God desperately wants you to be committed to this city. Now, Washington is the place that everybody uses to get what they want and go someplace else. You've used this as the Atlanta of your occupational life. Atlanta is where all the flights have got to go. It's the connecting city to where people want to be. It's the hub where people can get their next flight out.
You've got someplace where you want to retire and die. But it is not here. Let me tell you what that does. It makes you a renter, not an owner. So when bad stuff happens in our community, you never take responsibility. Case in point: the last three weeks. You know what I am grateful about? That God answered our prayers.
We prayed along with the whole body of Christ around this nation: "God, have mercy. Lord, catch this guy. Help the police to get clues. Help him to make a mistake. Help him to fall into the pit which he's dug for others. Help him to get so proud and so confident that he blows it." We know we can't take credit for what happened, but we participated. And it happened just like we asked.
There's hope for this community if God answered our prayer. He's really concerned for the welfare of this city. There's hope for the redemption of this place. Now, when you're a renter, when stuff happens, it's not your problem. You just hope it doesn't come your way.
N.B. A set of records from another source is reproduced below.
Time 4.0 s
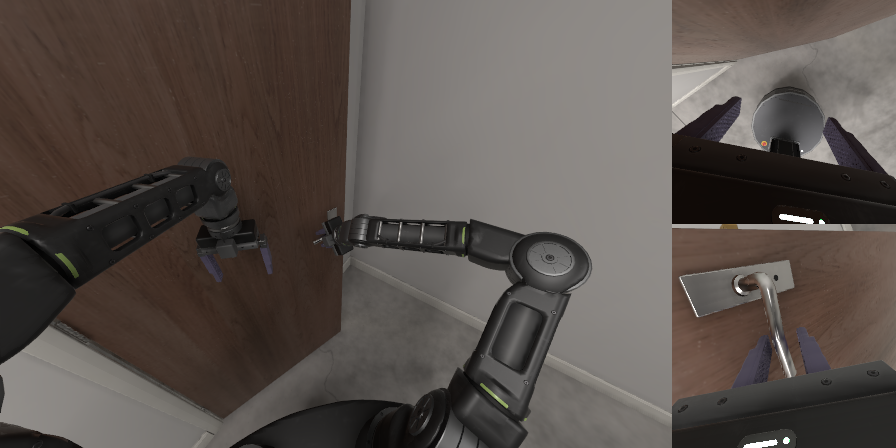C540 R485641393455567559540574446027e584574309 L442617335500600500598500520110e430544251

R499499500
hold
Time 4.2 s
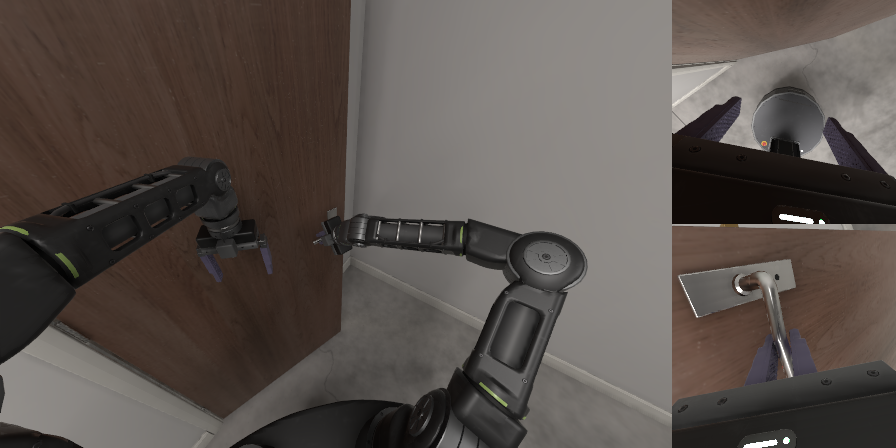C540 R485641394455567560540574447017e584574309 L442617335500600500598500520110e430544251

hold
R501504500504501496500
Is this city yours? Is it really yours? Do you feel pain when someone dies a violent death in this city? Do you feel the pain of a lack of integrity in our government system? Or are you saying that as long as it doesn't affect your world, you're just going to go on and pretend it's not your problem or your job to fix. What are you doing while you live here? Are you just treading water until you go someplace else? Do something. Make it home. Don't act as though this is a connecting city to someplace else.